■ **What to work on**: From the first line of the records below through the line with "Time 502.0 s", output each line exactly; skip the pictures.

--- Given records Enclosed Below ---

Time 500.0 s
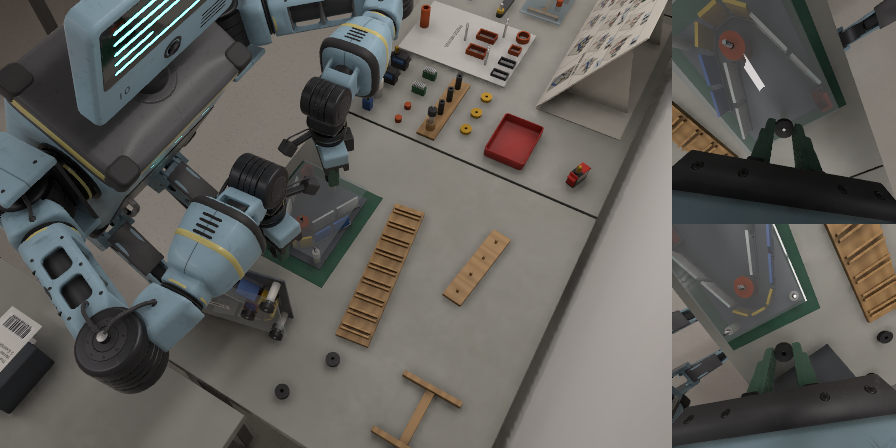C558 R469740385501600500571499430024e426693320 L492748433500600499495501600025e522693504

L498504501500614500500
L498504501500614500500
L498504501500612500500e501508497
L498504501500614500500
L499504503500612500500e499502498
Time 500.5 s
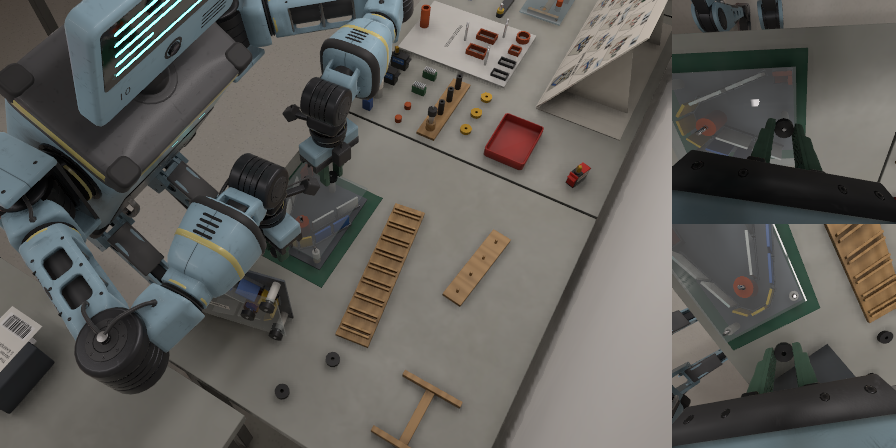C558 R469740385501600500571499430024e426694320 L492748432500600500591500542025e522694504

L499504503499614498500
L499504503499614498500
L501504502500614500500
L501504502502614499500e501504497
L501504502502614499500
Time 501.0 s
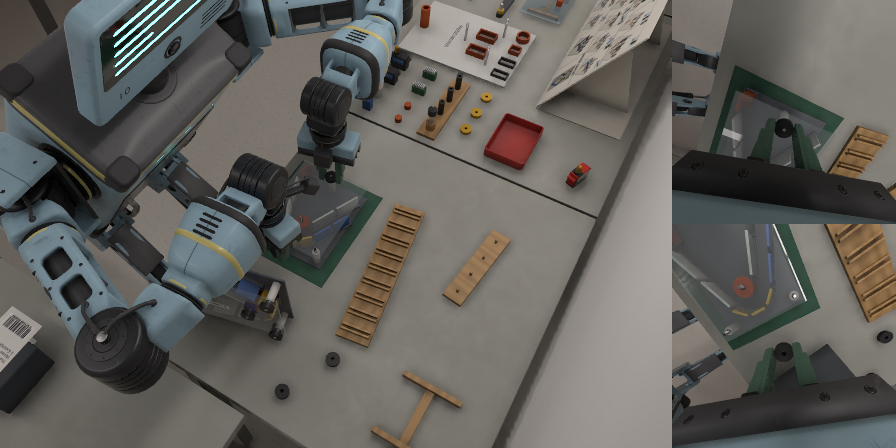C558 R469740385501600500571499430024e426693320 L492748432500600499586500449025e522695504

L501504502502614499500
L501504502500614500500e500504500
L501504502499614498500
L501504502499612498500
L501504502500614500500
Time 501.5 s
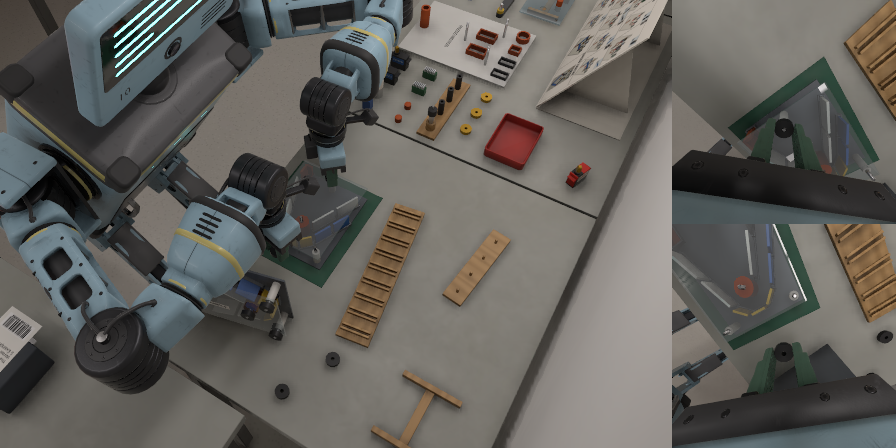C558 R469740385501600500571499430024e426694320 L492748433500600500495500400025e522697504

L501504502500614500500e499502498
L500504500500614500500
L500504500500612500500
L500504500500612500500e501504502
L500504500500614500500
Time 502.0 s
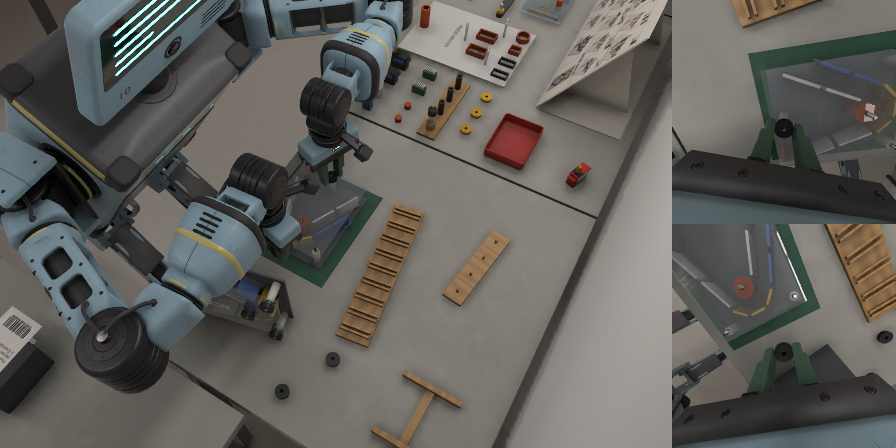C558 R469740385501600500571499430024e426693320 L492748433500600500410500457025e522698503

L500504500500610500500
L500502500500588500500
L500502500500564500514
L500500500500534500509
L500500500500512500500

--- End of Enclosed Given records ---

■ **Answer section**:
Time 500.0 s
C558 R469740385501600500571499430024e426693320 L492748433500600499495501600025e522693504

L498504501500614500500
L498504501500614500500
L498504501500612500500e501508497
L498504501500614500500
L499504503500612500500e499502498
Time 500.5 s
C558 R469740385501600500571499430024e426694320 L492748432500600500591500542025e522694504

L499504503499614498500
L499504503499614498500
L501504502500614500500
L501504502502614499500e501504497
L501504502502614499500
Time 501.0 s
C558 R469740385501600500571499430024e426693320 L492748432500600499586500449025e522695504

L501504502502614499500
L501504502500614500500e500504500
L501504502499614498500
L501504502499612498500
L501504502500614500500
Time 501.5 s
C558 R469740385501600500571499430024e426694320 L492748433500600500495500400025e522697504

L501504502500614500500e499502498
L500504500500614500500
L500504500500612500500
L500504500500612500500e501504502
L500504500500614500500
Time 502.0 s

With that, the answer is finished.